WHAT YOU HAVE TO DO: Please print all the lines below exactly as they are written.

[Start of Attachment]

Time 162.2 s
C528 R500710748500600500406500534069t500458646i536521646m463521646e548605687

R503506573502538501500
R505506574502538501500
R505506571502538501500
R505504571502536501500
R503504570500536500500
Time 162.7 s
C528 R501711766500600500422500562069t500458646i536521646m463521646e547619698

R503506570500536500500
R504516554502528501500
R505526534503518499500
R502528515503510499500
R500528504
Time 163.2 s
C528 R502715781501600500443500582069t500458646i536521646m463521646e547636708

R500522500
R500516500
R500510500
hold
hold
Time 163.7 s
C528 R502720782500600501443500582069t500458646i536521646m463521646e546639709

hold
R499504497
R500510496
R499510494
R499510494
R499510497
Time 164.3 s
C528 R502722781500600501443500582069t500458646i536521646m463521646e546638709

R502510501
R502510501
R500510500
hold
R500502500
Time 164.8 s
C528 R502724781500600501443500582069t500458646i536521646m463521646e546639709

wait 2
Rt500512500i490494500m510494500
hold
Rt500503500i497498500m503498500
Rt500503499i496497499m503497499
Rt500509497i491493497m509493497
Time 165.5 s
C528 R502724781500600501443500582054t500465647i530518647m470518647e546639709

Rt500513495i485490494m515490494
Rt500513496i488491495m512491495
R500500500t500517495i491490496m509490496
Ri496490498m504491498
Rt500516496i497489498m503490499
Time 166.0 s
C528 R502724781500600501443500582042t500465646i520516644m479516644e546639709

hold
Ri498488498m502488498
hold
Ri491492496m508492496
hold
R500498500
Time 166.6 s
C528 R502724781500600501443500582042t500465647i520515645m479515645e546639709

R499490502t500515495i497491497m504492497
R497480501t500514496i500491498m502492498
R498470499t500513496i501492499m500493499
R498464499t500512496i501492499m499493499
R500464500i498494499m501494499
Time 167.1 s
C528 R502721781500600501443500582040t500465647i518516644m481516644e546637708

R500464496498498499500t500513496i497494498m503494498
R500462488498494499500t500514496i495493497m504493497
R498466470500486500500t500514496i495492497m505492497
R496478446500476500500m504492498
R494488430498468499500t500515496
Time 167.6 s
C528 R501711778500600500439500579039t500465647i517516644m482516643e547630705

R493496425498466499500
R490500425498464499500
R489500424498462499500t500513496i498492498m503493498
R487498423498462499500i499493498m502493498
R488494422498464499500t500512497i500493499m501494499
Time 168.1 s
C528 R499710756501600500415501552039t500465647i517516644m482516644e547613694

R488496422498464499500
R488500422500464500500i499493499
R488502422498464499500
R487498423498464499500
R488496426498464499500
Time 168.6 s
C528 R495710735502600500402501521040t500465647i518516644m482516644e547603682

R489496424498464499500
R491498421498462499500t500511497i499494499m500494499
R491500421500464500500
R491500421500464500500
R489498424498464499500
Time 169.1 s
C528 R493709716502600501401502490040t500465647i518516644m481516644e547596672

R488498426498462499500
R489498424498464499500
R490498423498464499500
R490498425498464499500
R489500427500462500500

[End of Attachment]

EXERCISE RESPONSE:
Time 162.2 s
C528 R500710748500600500406500534069t500458646i536521646m463521646e548605687

R503506573502538501500
R505506574502538501500
R505506571502538501500
R505504571502536501500
R503504570500536500500
Time 162.7 s
C528 R501711766500600500422500562069t500458646i536521646m463521646e547619698

R503506570500536500500
R504516554502528501500
R505526534503518499500
R502528515503510499500
R500528504
Time 163.2 s
C528 R502715781501600500443500582069t500458646i536521646m463521646e547636708

R500522500
R500516500
R500510500
hold
hold
Time 163.7 s
C528 R502720782500600501443500582069t500458646i536521646m463521646e546639709

hold
R499504497
R500510496
R499510494
R499510494
R499510497
Time 164.3 s
C528 R502722781500600501443500582069t500458646i536521646m463521646e546638709

R502510501
R502510501
R500510500
hold
R500502500
Time 164.8 s
C528 R502724781500600501443500582069t500458646i536521646m463521646e546639709

wait 2
Rt500512500i490494500m510494500
hold
Rt500503500i497498500m503498500
Rt500503499i496497499m503497499
Rt500509497i491493497m509493497
Time 165.5 s
C528 R502724781500600501443500582054t500465647i530518647m470518647e546639709

Rt500513495i485490494m515490494
Rt500513496i488491495m512491495
R500500500t500517495i491490496m509490496
Ri496490498m504491498
Rt500516496i497489498m503490499
Time 166.0 s
C528 R502724781500600501443500582042t500465646i520516644m479516644e546639709

hold
Ri498488498m502488498
hold
Ri491492496m508492496
hold
R500498500
Time 166.6 s
C528 R502724781500600501443500582042t500465647i520515645m479515645e546639709

R499490502t500515495i497491497m504492497
R497480501t500514496i500491498m502492498
R498470499t500513496i501492499m500493499
R498464499t500512496i501492499m499493499
R500464500i498494499m501494499
Time 167.1 s
C528 R502721781500600501443500582040t500465647i518516644m481516644e546637708

R500464496498498499500t500513496i497494498m503494498
R500462488498494499500t500514496i495493497m504493497
R498466470500486500500t500514496i495492497m505492497
R496478446500476500500m504492498
R494488430498468499500t500515496
Time 167.6 s
C528 R501711778500600500439500579039t500465647i517516644m482516643e547630705

R493496425498466499500
R490500425498464499500
R489500424498462499500t500513496i498492498m503493498
R487498423498462499500i499493498m502493498
R488494422498464499500t500512497i500493499m501494499
Time 168.1 s
C528 R499710756501600500415501552039t500465647i517516644m482516644e547613694

R488496422498464499500
R488500422500464500500i499493499
R488502422498464499500
R487498423498464499500
R488496426498464499500
Time 168.6 s
C528 R495710735502600500402501521040t500465647i518516644m482516644e547603682

R489496424498464499500
R491498421498462499500t500511497i499494499m500494499
R491500421500464500500
R491500421500464500500
R489498424498464499500
Time 169.1 s
C528 R493709716502600501401502490040t500465647i518516644m481516644e547596672

R488498426498462499500
R489498424498464499500
R490498423498464499500
R490498425498464499500
R489500427500462500500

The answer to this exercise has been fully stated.